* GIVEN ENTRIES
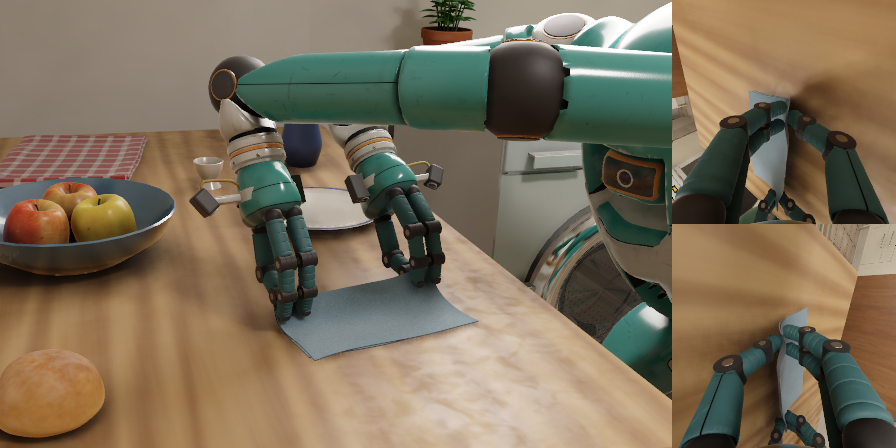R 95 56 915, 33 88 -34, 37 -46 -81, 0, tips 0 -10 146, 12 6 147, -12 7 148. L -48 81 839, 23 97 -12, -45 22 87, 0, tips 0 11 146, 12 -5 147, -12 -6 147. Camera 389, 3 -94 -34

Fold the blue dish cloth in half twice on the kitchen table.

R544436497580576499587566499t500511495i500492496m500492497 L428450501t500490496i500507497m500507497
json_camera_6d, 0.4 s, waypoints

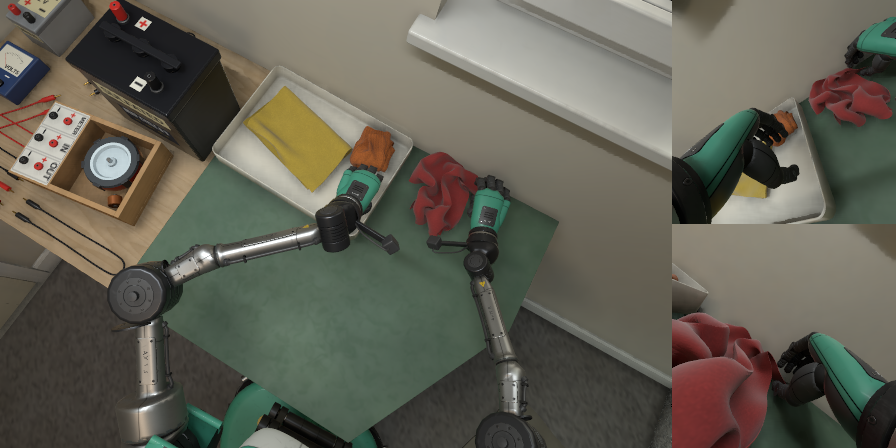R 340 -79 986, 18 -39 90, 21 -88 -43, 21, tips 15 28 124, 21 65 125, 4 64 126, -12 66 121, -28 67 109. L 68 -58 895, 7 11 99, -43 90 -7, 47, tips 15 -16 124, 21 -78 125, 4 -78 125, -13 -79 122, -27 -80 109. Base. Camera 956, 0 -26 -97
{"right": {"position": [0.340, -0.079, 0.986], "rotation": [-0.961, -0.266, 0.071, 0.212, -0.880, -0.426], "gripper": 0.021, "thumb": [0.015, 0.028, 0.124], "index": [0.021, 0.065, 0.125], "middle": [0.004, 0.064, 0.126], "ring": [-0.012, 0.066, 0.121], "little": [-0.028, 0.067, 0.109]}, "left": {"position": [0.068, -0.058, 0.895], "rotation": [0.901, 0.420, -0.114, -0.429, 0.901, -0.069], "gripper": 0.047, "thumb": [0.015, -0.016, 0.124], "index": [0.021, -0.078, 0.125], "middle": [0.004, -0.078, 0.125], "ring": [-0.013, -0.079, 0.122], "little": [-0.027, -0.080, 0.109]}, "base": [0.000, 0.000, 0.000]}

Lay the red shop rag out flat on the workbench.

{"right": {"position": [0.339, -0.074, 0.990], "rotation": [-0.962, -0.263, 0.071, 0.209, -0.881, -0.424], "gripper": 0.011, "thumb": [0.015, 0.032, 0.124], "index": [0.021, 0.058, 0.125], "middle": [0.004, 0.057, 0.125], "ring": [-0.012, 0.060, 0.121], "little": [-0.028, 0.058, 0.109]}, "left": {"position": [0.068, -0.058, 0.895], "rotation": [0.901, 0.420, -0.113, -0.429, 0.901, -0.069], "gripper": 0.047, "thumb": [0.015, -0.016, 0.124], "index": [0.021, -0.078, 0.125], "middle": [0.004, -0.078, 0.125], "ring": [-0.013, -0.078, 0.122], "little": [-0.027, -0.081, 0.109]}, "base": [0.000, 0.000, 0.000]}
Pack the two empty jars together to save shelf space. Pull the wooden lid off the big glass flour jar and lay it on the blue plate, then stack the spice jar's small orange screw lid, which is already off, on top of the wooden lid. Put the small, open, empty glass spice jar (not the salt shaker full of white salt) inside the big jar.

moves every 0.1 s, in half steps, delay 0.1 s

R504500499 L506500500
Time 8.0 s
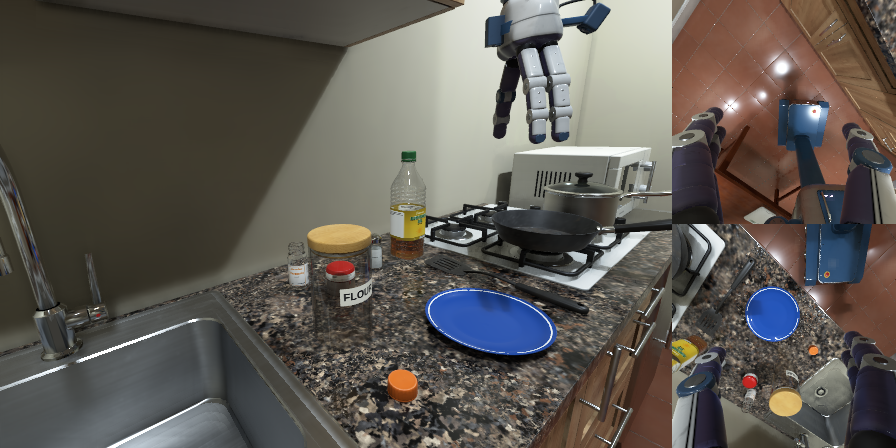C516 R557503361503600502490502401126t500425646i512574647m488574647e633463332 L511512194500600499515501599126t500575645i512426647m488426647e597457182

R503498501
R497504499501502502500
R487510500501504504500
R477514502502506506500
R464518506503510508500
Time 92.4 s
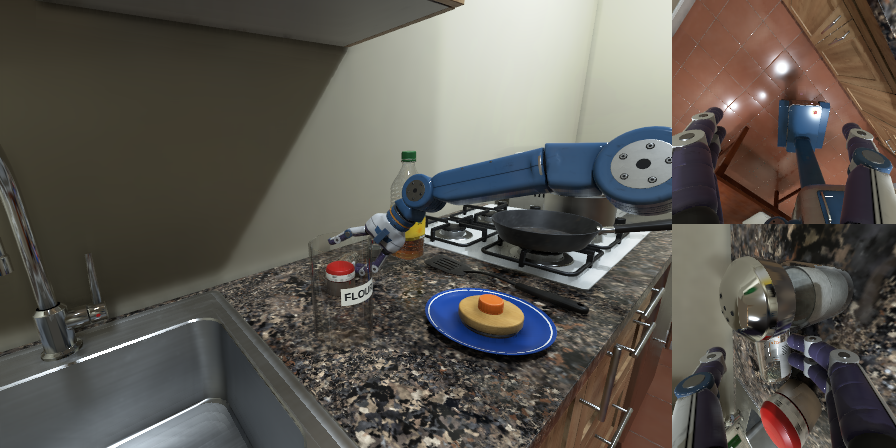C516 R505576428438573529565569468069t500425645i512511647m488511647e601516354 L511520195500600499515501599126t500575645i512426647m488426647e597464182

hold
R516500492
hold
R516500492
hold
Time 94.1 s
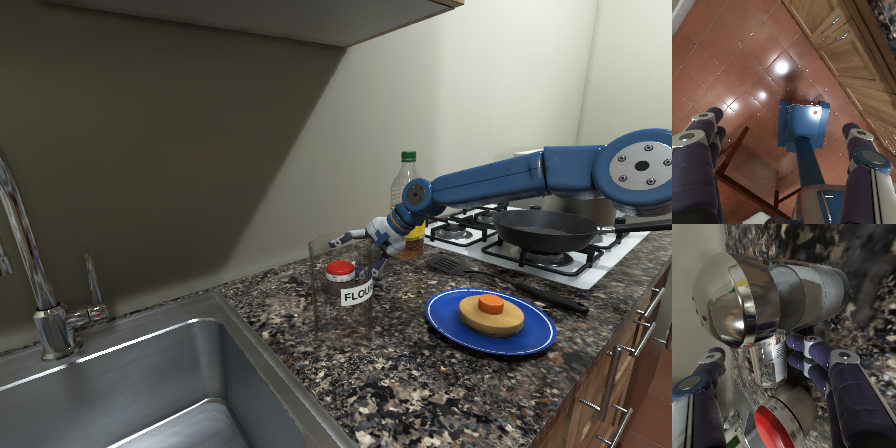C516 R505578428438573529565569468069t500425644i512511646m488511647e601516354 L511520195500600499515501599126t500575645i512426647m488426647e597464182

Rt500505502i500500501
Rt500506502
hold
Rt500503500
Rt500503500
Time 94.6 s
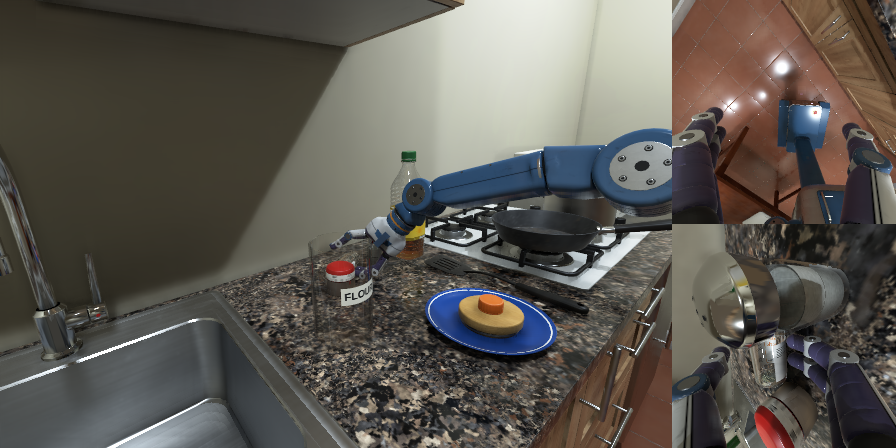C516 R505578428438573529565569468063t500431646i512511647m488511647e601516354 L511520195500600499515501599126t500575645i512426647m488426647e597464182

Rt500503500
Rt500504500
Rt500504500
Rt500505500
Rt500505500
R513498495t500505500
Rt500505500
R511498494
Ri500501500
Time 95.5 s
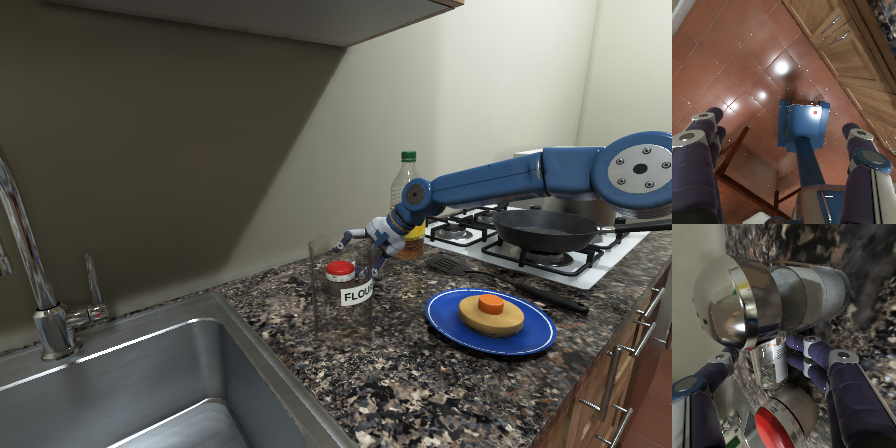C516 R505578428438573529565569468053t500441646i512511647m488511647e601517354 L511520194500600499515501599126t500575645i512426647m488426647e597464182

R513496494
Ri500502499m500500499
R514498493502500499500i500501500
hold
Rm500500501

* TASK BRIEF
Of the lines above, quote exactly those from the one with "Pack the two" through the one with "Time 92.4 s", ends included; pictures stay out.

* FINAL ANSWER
Pack the two empty jars together to save shelf space. Pull the wooden lid off the big glass flour jar and lay it on the blue plate, then stack the spice jar's small orange screw lid, which is already off, on top of the wooden lid. Put the small, open, empty glass spice jar (not the salt shaker full of white salt) inside the big jar.

moves every 0.1 s, in half steps, delay 0.1 s

R504500499 L506500500
Time 8.0 s
C516 R557503361503600502490502401126t500425646i512574647m488574647e633463332 L511512194500600499515501599126t500575645i512426647m488426647e597457182

R503498501
R497504499501502502500
R487510500501504504500
R477514502502506506500
R464518506503510508500
Time 92.4 s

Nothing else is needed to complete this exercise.